Fully compiling the code to C makes it as fast as the built-in:

cBernstein = 
 Compile @@ (Hold[{n, {j, _Real, 1}, u}, Table[expr u^i (1 - u)^(n - i), {i, j}], 
     CompilationTarget -> C] /. expr -> FunctionExpand[Binomial[n, i]])

BezierSurface4 = 
  With[{cBernstein = cBernstein}, 
   With[{AllBasis = Function[{deg, u0}, cBernstein[deg, Range[0, deg], u0]]}, 
    Compile[{{pts, _Real, 3}, u, v}, Module[{m, n}, {m, n} = Dimensions[pts, 2];
      
      With[{row = AllBasis[m - 1, u], col = AllBasis[n - 1, v]}, 
       row.Transpose[pts, {1, 3, 2}].col]], 
     RuntimeOptions -> {"EvaluateSymbolically" -> False}, 
     CompilationOptions -> {"InlineCompiledFunctions" -> True}, 
     CompilationTarget -> C]]];

f = BezierFunction[cpts];
ParametricPlot3D[f[u, v], {u, 0, 1}, {v, 0, 1}]; // AbsoluteTiming
(* {0.018014, Null} *)

ParametricPlot3D[BezierSurface4[cpts, u, v], {u, 0, 1}, {v, 0, 1}]; // AbsoluteTiming

(* {0.018006, Null} *)

Old Answer

Compile and Transpose and Listable will help:

cBernstein = 
 Compile[{n, {i, _Real, 1}, u}, 
  Evaluate[FunctionExpand[Binomial[n, i]] u^i (1 - u)^(n - i)]]
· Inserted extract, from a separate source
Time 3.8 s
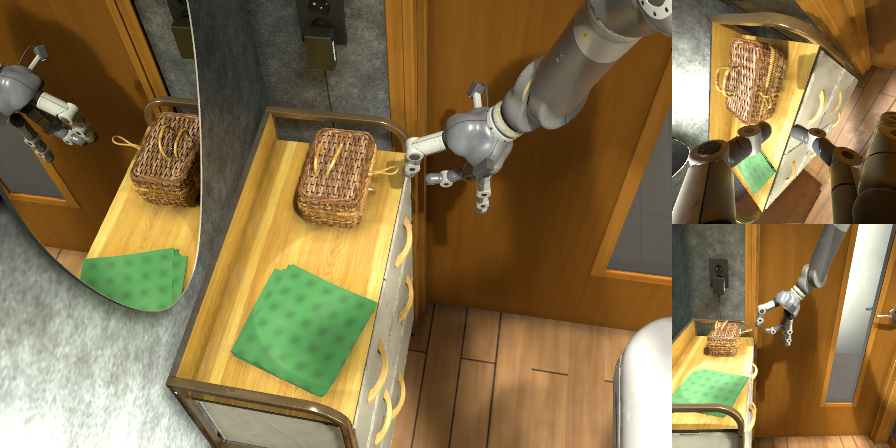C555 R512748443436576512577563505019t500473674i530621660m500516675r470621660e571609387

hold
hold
BezierSurface3[pts_, u_?NumericQ, v_?NumericQ] := 
 Module[{m, n, AllBasis}, {m, n} = Dimensions[pts, 2];
  AllBasis = Function[{deg, u0}, cBernstein[deg, Range[0, deg], u0]];
  With[{row = AllBasis[m - 1, u], col = AllBasis[n - 1, v]}, 
   row.Transpose[pts, {1, 3, 2}].col]]

ParametricPlot3D[BezierSurface1[cpts, u, v], {u, 0, 1}, {v, 0, 1}]; // AbsoluteTiming
(* {0.219170, Null} *)
ParametricPlot3D[BezierSurface3[cpts, u, v], {u, 0, 1}, {v, 0, 1}]; // AbsoluteTiming
(* {0.098571, Null} *)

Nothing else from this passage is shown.